Software with politic opinion is a security threat

The software that has a political opinion implies a bias and high risk for security. Avoid software with a "position" today, so you don't get hacked tomorrow.

The movie Dr. Strangelove, or How I Learned to Stop Worrying and Love the Bomb (1964)

This week I've found a Twitter post in my feed with a screenshot saying "@pnpmjs blocked you", and my reaction was kind of «wow, it's good I did not start to use PNPM yet and learned about their "opinion" that prompted them to block someone on Twitter and which may be a motivation to inject malware on my PC next time. I've been close to starting to use it in the next months».

banned Twitter account

There are reasons to consider such threats as real. In fact, we've had too many cases lately that prove over and over that software with any "opinion" or "political views" is dangerous.

A lot of NPM packages contain malware. Usually, they use typosquatting or masquerade tactics and parasitize popular packages, but some of them initially do not contain any malware and become popular. Then something happens in the world, and they attack users for political reasons. This is the story of CVE-2022-23812, a famous NPM package node-ipc with over a million weekly downloads that started deleting all data and overwriting all files on developers' machines to protest the Ukraine war in March 2022.

Cloud services have this problem too. On 30 May 2024, Docker Hub blocked access for users from Russia for political reasons. GitHub suspends accounts in Russia, Iran, and other countries [1], [2], [3].

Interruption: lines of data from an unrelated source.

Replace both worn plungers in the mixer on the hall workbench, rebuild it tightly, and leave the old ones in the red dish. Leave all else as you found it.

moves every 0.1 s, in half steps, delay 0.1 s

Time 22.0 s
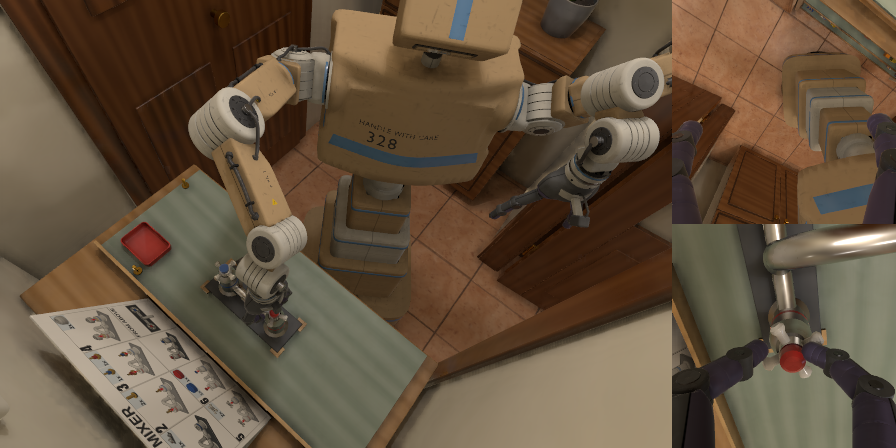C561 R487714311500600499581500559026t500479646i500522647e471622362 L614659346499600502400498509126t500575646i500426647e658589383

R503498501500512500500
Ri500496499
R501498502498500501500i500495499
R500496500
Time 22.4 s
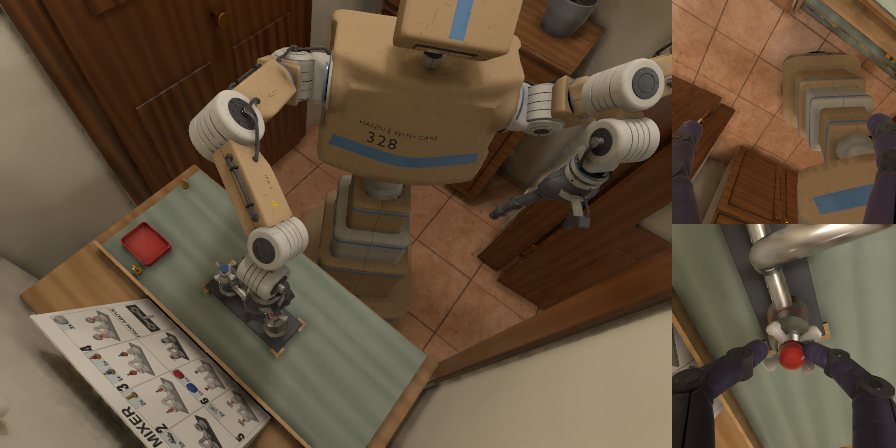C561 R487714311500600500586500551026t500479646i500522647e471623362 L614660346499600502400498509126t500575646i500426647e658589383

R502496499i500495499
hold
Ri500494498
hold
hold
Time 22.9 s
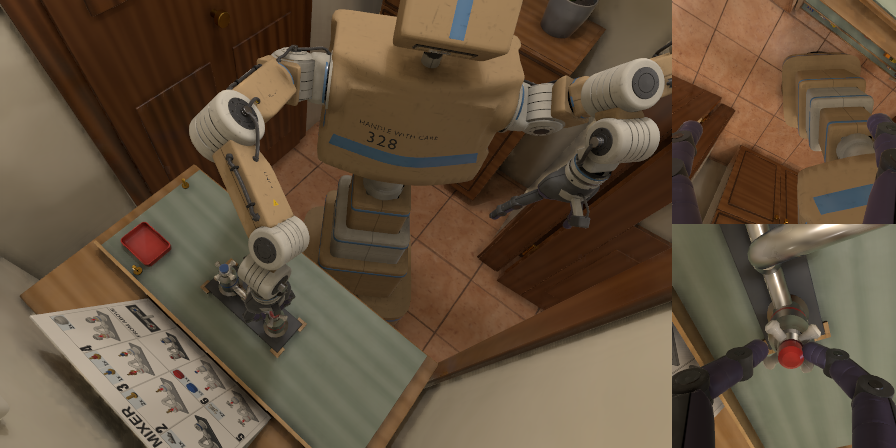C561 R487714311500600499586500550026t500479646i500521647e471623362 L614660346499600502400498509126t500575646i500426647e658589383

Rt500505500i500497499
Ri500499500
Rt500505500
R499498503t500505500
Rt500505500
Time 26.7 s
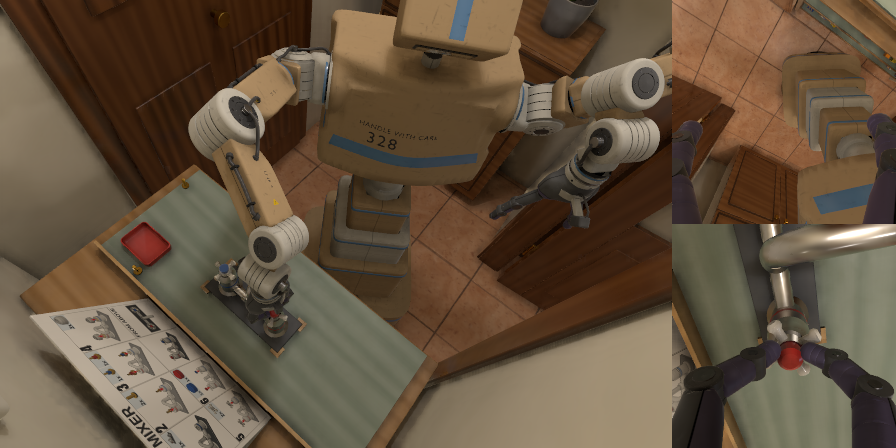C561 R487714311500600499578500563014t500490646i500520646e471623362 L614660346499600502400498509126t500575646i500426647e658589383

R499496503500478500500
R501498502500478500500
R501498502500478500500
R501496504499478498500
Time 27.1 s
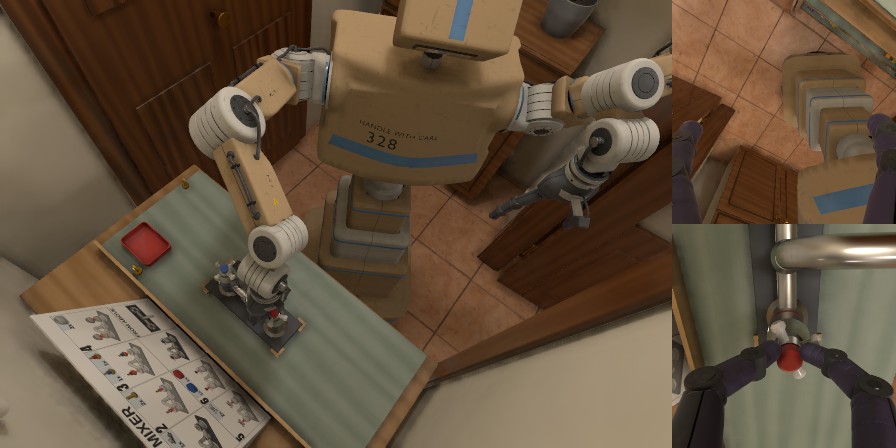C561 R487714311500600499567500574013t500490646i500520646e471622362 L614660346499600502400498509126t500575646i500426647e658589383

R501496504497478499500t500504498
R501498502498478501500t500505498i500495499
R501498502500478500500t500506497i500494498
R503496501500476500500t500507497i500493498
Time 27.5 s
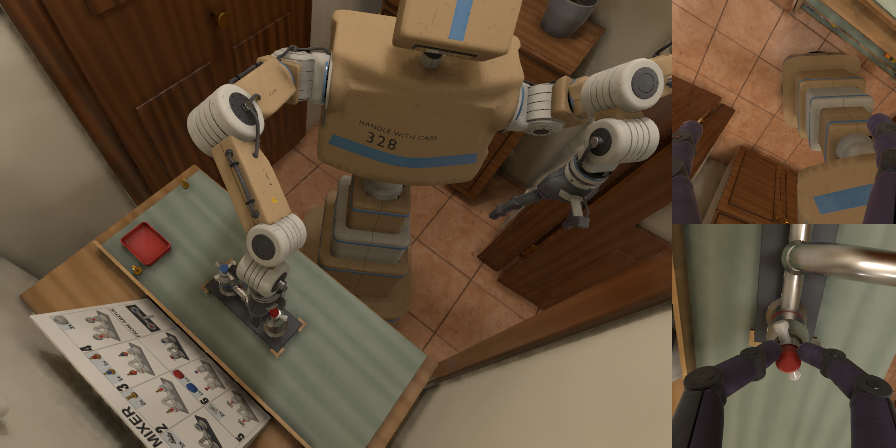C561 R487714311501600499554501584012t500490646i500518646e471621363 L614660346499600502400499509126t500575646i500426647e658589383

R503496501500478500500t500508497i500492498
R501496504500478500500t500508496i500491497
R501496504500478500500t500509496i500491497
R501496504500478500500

Browser extensions, mobile, and desktop apps also implement logic to attack users by regions and based on their political views. Nowadays, there are many teams who buy popular apps and browser extensions to inject malware. I have a blog post about it.

As you can see, the "opinion" or "political view" of a company is not only a way to hype on sanctions and curry favor with investors, the government, and consumers, but it is also a clear signal about potential threats. It signals that your sensitive data may be hijacked, sold, or wiped anytime if the political compass spins tomorrow and recognizes you as an enemy.

There is no way to completely protect ourselves from cyber attacks, but at least we can avoid software with an "opinion." Good software does not care about how to ban someone on Twitter, how to limit access from some regions, or how to inject malware based on region, religion, or skin color.

To minimize security risks, we have to check software for red flags. Any publicly claimed "position" of software is a red flag if it is not directly related to software development.

Some of the red flags I actively use to reject software:

  • Direct political opinions in a product's blog, like "we support X" or "we are against X"
  • Blocking people on social media and in chats/groups
  • Any aggressive behavior of maintainers in public discussions
  • Too persistent requests for donations

It is not possible to list all factors in one post, but the key point is that good software must be neutral and independent.

Any software may become malware at any time, but software with an "opinion" ensures it will. One more way to keep software neutral and independent is your support. Donate to them and help with promotion - share it with your team, friends, and contribute to their code.